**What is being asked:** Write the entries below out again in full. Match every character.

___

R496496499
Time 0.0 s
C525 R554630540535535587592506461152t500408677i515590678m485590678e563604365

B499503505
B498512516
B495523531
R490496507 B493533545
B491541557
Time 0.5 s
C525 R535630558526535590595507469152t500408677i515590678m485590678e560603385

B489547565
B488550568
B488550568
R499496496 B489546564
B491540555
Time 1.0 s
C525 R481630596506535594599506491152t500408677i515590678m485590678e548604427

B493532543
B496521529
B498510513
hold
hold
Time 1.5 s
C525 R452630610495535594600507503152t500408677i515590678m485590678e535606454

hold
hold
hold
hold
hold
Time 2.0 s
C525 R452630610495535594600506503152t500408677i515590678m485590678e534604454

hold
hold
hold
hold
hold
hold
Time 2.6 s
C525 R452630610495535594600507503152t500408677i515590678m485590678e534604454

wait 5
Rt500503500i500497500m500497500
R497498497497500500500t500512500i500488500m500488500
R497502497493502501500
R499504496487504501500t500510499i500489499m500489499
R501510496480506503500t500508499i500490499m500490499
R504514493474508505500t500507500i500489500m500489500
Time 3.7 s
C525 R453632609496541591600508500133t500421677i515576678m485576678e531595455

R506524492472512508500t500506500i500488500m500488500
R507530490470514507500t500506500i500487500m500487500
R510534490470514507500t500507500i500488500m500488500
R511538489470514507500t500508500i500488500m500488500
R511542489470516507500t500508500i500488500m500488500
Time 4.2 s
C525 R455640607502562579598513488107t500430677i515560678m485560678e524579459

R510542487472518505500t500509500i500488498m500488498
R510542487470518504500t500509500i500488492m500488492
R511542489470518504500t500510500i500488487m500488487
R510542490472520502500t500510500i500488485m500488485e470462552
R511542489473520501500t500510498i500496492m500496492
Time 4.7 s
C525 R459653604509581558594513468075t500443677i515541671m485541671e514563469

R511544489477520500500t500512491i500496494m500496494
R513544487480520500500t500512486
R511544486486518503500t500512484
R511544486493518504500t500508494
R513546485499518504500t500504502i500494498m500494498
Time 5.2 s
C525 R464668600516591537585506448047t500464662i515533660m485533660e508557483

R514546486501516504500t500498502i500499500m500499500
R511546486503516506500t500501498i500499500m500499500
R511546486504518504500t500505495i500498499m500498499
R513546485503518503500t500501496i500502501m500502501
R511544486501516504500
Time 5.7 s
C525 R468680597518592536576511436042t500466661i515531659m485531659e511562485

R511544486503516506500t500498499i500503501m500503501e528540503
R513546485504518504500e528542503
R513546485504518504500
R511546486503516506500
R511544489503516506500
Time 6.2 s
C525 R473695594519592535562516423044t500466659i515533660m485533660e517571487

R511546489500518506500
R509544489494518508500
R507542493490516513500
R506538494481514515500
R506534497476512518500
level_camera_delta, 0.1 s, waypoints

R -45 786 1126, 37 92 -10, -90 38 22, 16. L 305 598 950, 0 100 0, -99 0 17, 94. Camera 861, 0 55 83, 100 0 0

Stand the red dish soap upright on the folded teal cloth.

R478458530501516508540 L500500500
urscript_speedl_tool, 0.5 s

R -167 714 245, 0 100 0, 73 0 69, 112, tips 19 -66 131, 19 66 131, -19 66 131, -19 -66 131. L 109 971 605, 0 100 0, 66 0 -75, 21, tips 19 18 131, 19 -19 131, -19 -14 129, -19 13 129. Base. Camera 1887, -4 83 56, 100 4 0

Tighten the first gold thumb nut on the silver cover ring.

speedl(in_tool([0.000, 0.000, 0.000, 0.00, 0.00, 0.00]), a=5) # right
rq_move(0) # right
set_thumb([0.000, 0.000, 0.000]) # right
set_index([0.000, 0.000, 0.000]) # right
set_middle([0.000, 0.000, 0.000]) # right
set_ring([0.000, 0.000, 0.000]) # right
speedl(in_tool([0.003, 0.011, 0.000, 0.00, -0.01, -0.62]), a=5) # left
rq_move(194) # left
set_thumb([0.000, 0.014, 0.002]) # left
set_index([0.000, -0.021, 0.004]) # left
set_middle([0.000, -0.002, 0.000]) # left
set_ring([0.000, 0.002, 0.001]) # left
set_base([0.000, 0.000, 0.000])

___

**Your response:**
R496496499
Time 0.0 s
C525 R554630540535535587592506461152t500408677i515590678m485590678e563604365

B499503505
B498512516
B495523531
R490496507 B493533545
B491541557
Time 0.5 s
C525 R535630558526535590595507469152t500408677i515590678m485590678e560603385

B489547565
B488550568
B488550568
R499496496 B489546564
B491540555
Time 1.0 s
C525 R481630596506535594599506491152t500408677i515590678m485590678e548604427

B493532543
B496521529
B498510513
hold
hold
Time 1.5 s
C525 R452630610495535594600507503152t500408677i515590678m485590678e535606454

hold
hold
hold
hold
hold
Time 2.0 s
C525 R452630610495535594600506503152t500408677i515590678m485590678e534604454

hold
hold
hold
hold
hold
hold
Time 2.6 s
C525 R452630610495535594600507503152t500408677i515590678m485590678e534604454

wait 5
Rt500503500i500497500m500497500
R497498497497500500500t500512500i500488500m500488500
R497502497493502501500
R499504496487504501500t500510499i500489499m500489499
R501510496480506503500t500508499i500490499m500490499
R504514493474508505500t500507500i500489500m500489500
Time 3.7 s
C525 R453632609496541591600508500133t500421677i515576678m485576678e531595455

R506524492472512508500t500506500i500488500m500488500
R507530490470514507500t500506500i500487500m500487500
R510534490470514507500t500507500i500488500m500488500
R511538489470514507500t500508500i500488500m500488500
R511542489470516507500t500508500i500488500m500488500
Time 4.2 s
C525 R455640607502562579598513488107t500430677i515560678m485560678e524579459

R510542487472518505500t500509500i500488498m500488498
R510542487470518504500t500509500i500488492m500488492
R511542489470518504500t500510500i500488487m500488487
R510542490472520502500t500510500i500488485m500488485e470462552
R511542489473520501500t500510498i500496492m500496492
Time 4.7 s
C525 R459653604509581558594513468075t500443677i515541671m485541671e514563469

R511544489477520500500t500512491i500496494m500496494
R513544487480520500500t500512486
R511544486486518503500t500512484
R511544486493518504500t500508494
R513546485499518504500t500504502i500494498m500494498
Time 5.2 s
C525 R464668600516591537585506448047t500464662i515533660m485533660e508557483

R514546486501516504500t500498502i500499500m500499500
R511546486503516506500t500501498i500499500m500499500
R511546486504518504500t500505495i500498499m500498499
R513546485503518503500t500501496i500502501m500502501
R511544486501516504500
Time 5.7 s
C525 R468680597518592536576511436042t500466661i515531659m485531659e511562485

R511544486503516506500t500498499i500503501m500503501e528540503
R513546485504518504500e528542503
R513546485504518504500
R511546486503516506500
R511544489503516506500
Time 6.2 s
C525 R473695594519592535562516423044t500466659i515533660m485533660e517571487

R511546489500518506500
R509544489494518508500
R507542493490516513500
R506538494481514515500
R506534497476512518500
level_camera_delta, 0.1 s, waypoints

R -45 786 1126, 37 92 -10, -90 38 22, 16. L 305 598 950, 0 100 0, -99 0 17, 94. Camera 861, 0 55 83, 100 0 0

Stand the red dish soap upright on the folded teal cloth.

R478458530501516508540 L500500500
urscript_speedl_tool, 0.5 s

R -167 714 245, 0 100 0, 73 0 69, 112, tips 19 -66 131, 19 66 131, -19 66 131, -19 -66 131. L 109 971 605, 0 100 0, 66 0 -75, 21, tips 19 18 131, 19 -19 131, -19 -14 129, -19 13 129. Base. Camera 1887, -4 83 56, 100 4 0

Tighten the first gold thumb nut on the silver cover ring.

speedl(in_tool([0.000, 0.000, 0.000, 0.00, 0.00, 0.00]), a=5) # right
rq_move(0) # right
set_thumb([0.000, 0.000, 0.000]) # right
set_index([0.000, 0.000, 0.000]) # right
set_middle([0.000, 0.000, 0.000]) # right
set_ring([0.000, 0.000, 0.000]) # right
speedl(in_tool([0.003, 0.011, 0.000, 0.00, -0.01, -0.62]), a=5) # left
rq_move(194) # left
set_thumb([0.000, 0.014, 0.002]) # left
set_index([0.000, -0.021, 0.004]) # left
set_middle([0.000, -0.002, 0.000]) # left
set_ring([0.000, 0.002, 0.001]) # left
set_base([0.000, 0.000, 0.000])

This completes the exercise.